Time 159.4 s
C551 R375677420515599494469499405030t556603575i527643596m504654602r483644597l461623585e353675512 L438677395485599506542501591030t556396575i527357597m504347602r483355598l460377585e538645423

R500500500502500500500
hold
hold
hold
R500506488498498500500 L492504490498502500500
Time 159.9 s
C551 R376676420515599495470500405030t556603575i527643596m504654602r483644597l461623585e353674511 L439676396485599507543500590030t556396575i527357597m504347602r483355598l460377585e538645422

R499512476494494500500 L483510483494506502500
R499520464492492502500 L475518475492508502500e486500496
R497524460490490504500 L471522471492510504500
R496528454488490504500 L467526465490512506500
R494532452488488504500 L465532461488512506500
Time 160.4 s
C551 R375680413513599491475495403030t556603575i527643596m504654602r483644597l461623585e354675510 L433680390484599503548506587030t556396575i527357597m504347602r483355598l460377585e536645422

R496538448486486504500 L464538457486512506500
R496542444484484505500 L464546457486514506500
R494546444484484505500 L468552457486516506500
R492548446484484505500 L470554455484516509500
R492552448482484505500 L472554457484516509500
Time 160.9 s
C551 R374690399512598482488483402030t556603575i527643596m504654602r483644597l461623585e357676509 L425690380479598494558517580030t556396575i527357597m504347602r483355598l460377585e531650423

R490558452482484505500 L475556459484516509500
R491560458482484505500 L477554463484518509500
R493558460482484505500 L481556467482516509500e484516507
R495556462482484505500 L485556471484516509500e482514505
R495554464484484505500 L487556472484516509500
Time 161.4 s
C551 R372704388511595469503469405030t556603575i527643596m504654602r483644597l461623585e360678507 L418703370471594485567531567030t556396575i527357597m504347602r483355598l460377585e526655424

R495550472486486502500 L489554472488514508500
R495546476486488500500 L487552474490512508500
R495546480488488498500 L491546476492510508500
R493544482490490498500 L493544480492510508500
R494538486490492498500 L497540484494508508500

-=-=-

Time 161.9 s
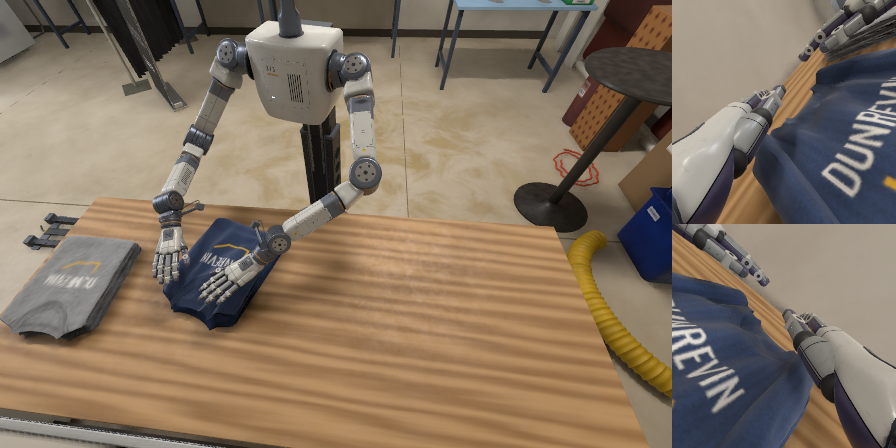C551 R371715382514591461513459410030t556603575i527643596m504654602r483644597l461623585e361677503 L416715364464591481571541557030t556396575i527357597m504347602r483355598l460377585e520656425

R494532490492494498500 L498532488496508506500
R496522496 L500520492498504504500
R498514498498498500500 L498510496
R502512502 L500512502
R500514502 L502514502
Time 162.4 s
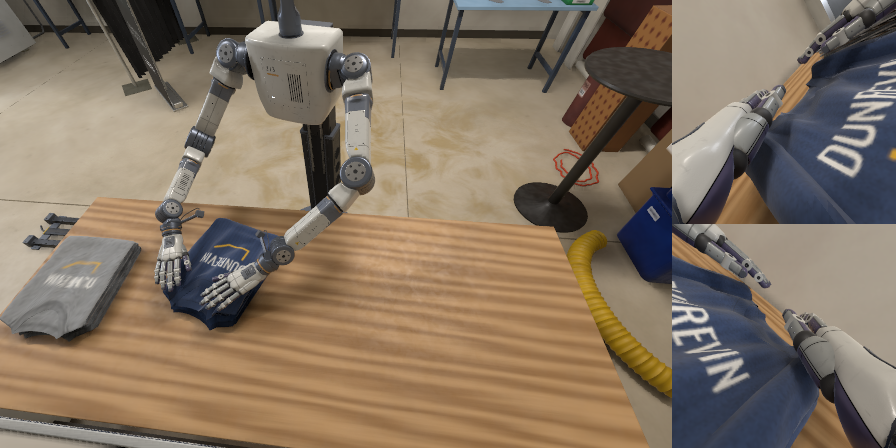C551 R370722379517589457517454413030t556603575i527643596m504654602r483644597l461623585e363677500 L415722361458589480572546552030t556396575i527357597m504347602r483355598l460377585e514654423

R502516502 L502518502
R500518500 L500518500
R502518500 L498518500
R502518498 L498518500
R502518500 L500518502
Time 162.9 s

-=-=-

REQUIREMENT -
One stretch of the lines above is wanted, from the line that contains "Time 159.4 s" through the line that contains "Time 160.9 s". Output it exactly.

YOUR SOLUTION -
Time 159.4 s
C551 R375677420515599494469499405030t556603575i527643596m504654602r483644597l461623585e353675512 L438677395485599506542501591030t556396575i527357597m504347602r483355598l460377585e538645423

R500500500502500500500
hold
hold
hold
R500506488498498500500 L492504490498502500500
Time 159.9 s
C551 R376676420515599495470500405030t556603575i527643596m504654602r483644597l461623585e353674511 L439676396485599507543500590030t556396575i527357597m504347602r483355598l460377585e538645422

R499512476494494500500 L483510483494506502500
R499520464492492502500 L475518475492508502500e486500496
R497524460490490504500 L471522471492510504500
R496528454488490504500 L467526465490512506500
R494532452488488504500 L465532461488512506500
Time 160.4 s
C551 R375680413513599491475495403030t556603575i527643596m504654602r483644597l461623585e354675510 L433680390484599503548506587030t556396575i527357597m504347602r483355598l460377585e536645422

R496538448486486504500 L464538457486512506500
R496542444484484505500 L464546457486514506500
R494546444484484505500 L468552457486516506500
R492548446484484505500 L470554455484516509500
R492552448482484505500 L472554457484516509500
Time 160.9 s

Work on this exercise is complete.